Research Interests

If you are interests by any of the research areas discussed below and would like to be involved by way of a research collaboration or PhD study, please feel free to contact me

My current PhD opportunities can be found on my PhD opportunities page

I am also always interested in putting funded research proposals together, organising research workshops, reviewing relevant papers, and submitting to and guest editing relevant special issues. Please see my Research Activities page for my current and previous involvement in research projects

You can find a list of my publications and other academic outputs at my Publications and Outputs page.

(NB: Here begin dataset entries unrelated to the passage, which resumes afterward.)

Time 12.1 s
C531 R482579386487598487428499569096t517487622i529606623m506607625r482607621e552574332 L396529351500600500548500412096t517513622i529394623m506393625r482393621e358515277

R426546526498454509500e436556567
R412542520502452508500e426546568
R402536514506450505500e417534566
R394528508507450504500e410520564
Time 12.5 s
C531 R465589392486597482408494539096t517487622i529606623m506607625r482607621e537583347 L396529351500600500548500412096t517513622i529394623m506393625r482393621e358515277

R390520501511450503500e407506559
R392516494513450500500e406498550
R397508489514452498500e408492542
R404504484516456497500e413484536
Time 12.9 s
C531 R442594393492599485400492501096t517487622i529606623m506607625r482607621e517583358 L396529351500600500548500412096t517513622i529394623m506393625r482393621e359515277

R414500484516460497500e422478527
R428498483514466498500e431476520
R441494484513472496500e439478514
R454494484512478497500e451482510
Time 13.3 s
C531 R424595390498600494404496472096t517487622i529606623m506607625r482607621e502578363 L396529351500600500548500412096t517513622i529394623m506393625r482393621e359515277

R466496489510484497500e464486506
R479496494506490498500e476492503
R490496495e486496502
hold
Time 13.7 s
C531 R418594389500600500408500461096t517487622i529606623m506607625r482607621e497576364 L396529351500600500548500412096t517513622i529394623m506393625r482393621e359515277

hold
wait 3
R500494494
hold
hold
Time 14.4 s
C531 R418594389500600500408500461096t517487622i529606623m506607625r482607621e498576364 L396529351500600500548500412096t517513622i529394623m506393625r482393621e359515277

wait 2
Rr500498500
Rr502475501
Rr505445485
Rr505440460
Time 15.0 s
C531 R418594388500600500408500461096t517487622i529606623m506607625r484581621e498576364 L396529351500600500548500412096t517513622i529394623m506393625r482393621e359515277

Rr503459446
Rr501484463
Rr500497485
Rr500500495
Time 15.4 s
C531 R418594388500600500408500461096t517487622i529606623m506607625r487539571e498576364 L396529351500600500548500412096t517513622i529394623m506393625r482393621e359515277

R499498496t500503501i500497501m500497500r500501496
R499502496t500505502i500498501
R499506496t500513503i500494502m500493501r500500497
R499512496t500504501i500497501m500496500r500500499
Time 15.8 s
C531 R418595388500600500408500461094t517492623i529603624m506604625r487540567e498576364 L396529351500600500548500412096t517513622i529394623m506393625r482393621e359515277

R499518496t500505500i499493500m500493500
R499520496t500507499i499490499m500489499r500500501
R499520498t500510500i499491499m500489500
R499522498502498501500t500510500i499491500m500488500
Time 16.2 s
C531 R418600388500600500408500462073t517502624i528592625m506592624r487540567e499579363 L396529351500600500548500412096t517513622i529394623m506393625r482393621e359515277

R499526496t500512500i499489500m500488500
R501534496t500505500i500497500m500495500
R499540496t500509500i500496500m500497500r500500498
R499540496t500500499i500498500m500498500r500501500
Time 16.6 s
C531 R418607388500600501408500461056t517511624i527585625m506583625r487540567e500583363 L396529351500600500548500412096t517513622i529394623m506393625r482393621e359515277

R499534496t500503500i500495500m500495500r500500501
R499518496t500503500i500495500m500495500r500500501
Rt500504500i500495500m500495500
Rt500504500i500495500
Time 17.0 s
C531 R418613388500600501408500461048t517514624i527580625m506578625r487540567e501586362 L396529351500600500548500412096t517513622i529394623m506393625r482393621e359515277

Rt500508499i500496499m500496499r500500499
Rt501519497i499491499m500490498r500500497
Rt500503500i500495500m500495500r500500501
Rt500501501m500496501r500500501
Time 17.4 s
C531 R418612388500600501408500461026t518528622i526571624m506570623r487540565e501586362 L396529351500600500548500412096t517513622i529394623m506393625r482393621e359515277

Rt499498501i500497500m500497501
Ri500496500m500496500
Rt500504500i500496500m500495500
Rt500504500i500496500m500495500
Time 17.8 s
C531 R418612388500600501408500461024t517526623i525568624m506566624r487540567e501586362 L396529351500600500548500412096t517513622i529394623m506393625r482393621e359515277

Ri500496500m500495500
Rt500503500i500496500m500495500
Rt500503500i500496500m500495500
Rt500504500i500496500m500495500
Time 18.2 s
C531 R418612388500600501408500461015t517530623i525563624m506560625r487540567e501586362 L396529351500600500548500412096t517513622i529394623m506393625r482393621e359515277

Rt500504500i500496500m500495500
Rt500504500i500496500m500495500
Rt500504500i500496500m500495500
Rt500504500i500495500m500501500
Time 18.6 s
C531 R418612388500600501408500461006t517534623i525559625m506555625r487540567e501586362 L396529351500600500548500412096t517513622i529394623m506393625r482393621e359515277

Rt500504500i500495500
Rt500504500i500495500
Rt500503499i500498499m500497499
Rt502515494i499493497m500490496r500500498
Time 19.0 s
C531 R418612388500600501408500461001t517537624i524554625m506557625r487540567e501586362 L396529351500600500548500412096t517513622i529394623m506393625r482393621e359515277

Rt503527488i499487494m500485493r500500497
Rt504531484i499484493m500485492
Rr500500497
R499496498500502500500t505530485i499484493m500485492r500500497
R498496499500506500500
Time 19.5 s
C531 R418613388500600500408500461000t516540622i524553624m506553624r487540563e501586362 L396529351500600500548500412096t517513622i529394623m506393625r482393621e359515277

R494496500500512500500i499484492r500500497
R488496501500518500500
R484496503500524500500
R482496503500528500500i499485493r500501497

Expand each of the topics below for a breakdown of sub-topics and associated publications

Social Learning and Cultural Evolution in Artificial Evolutionary Systems

The Emergence of Social Learning in Artificial Evolution Systems

When studying social animals we are essentially taking a top down view on social learning; we are can understand how social learning manifests itself but we can't really tackle the question of how the social behaviors we are observing emerged as viable adaptive strategies. Whilst artificial evolutionary systems, like all models, are limited, they do enable us to asses not only which social behaviors evolve, but also how and when they evolve.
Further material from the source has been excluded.